I am thinking about a simple painting of a person and a bird on an ocean beach, and am wondering what direction to take. 

Where should the person and the bird be positioned?  Should their lines be hard edged and realistic or might these objects be better depicted in a more  abstract and reflective way?  Should they stand out and burst with color or be more tonal in nature, positioning themselves smoothly between water, sky and beach?  When and where should the sky, and the water erupt into being?  How does light run through this?

These sketches on cardboard are for me, a form of meditation.

They are a kind of warm up where I roam about the gessoed cardboard with ink, some acrylic and finally oils, while playing with shapes and soft edges, varying the texture to see what affect it has on the person and the bird.

Person and Bird, Acrylic on cardboard

How important is this bird?

Water Bird, acrylic on cardboard

What about reflections, and of what?

Water bird with reflection I, acrylic on cardboard

Playing with water reflections and edges.

Water Bird with Reflection II, more abstract, acrylic on cardboard

Let’s try mixing it up a little, who has the sharp edges and who is soft and fuzzy?

Sketches for future painting called Alone Together, acrylic on cardboard

A person and bird on an ocean beach, with greater emphasis on the bird.

How complex should the textures be when sketching the bird and person? How about varying brush strokes and types of edges and how these variations create differential emphases on the sky, beach and ocean? How much color should I add?
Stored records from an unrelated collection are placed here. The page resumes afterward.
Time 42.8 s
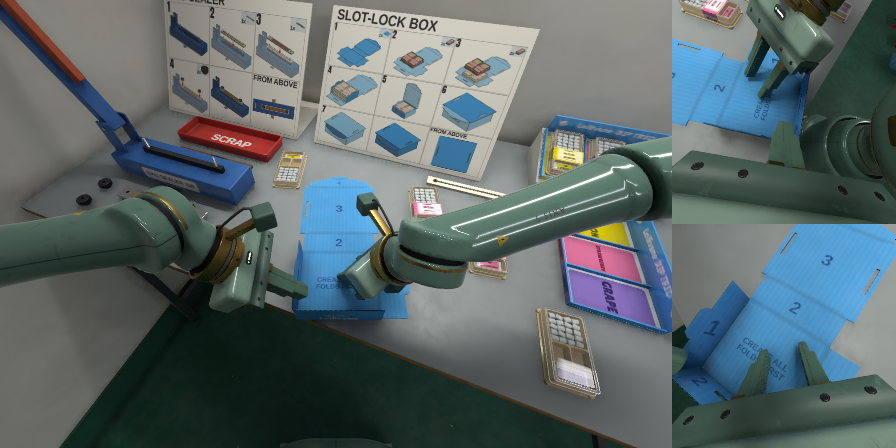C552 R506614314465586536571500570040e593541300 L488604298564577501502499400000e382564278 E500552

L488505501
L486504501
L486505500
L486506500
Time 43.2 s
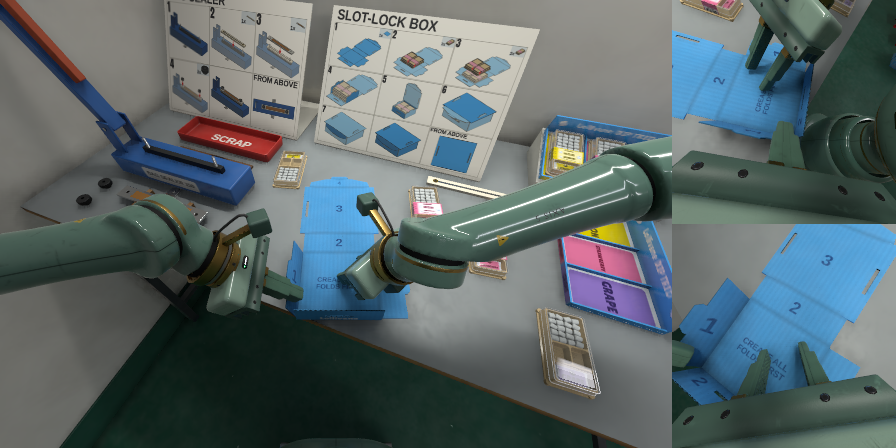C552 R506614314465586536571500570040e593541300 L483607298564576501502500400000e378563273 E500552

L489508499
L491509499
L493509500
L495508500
There are five parts to this simple painting: bird, person, waves, beach, sky, However, this bird seems to be taking over.
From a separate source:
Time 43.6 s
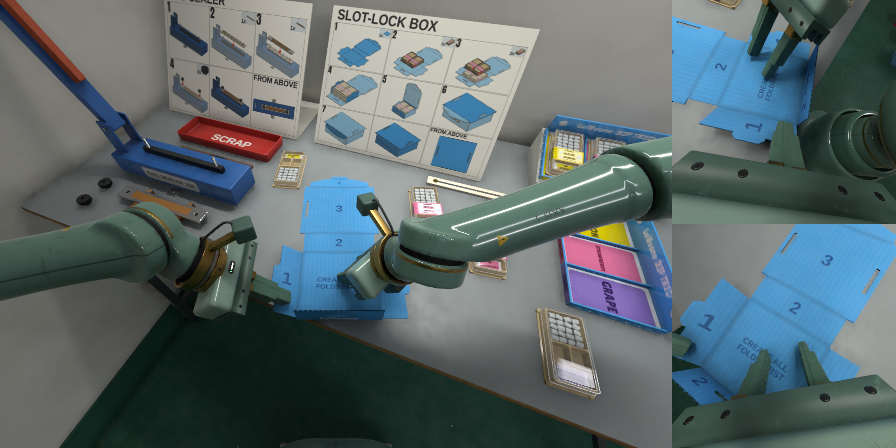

Person and Water Bird, (oil paint on cardboard)

Shifting to color when thinking about the horizon and light, I paint some potential perspectives on the background.

Abstract I, Oils on cardboard, hard horizon
Abstract II, oil paint on cardboard, soft horizon

How to depict with horizontal lines, those beautiful shifts in color, the blended statuses that occur, between sky and the imagined ocean horizon; repeated when ocean waves become still waters and beach sand?

Abstract III Oil Painting on Cardboard

And how would it look if it all turned out in blues?

Abstract IV, oil paint on cardboard, lines upon lines

These are early thoughts about edges and brushwork that I might use while preparing a future oil painting of a person and a bird, positioned on the soft and often merged horizontal lines between water, beach and sky.

Time will tell how this all turns out.

These sketches were completed during the period of time that I have been taking the art class called Painting on the Edge taught by Michael Orwick, offered through the Oregon Society of Artists.